The car was barely rolling along, while its two occupants were talking earnestly, their heads as close together as was possible under the circumstances.
“Johnny Parkinson, as I’m alive!” uttered Travers Gladwin. “Me old college chum, and as per 138 usual––making love. Yis, me grinning chauffeur frind, here’s where we make a pinch an’ test Mme. Flynn’s eyebrows.
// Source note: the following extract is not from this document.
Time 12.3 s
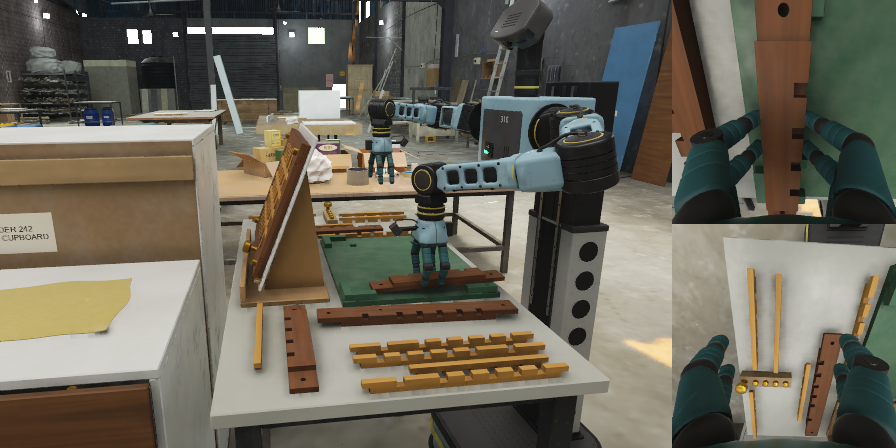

Officer, do your duty!”
Out he stepped into the roadway and raised his nightstick.
The big car came to a sudden stop and the two occupants stared angrily at the cause of the interruption.
“I arrest yez in the name o’ the law,” cried Patrolman Gladwin, scowling so fiercely that one of the eyebrows was in danger.
“What’s that?” snorted the young aristocrat.
“You’re me pris’ner,” said Gladwin, easily. “I arrest ye fer breaking the speed laws––racin’ on the aven-oo.”
“It’s an outrage!” cried the pretty passenger. “We were scarcely crawling, Johnny.”
“You must be joking, officer,” said Johnny Parkinson, not very belligerently, for he had a bad record for speeding and wasn’t sure that some earlier offense was not involved.
“I’m not jokin’,” replied Gladwin, walking to the door of the tonneau and opening it, “and ye’ll oblige me by drivin’ to the police station.” He got in and lolled back cozily in the cushions.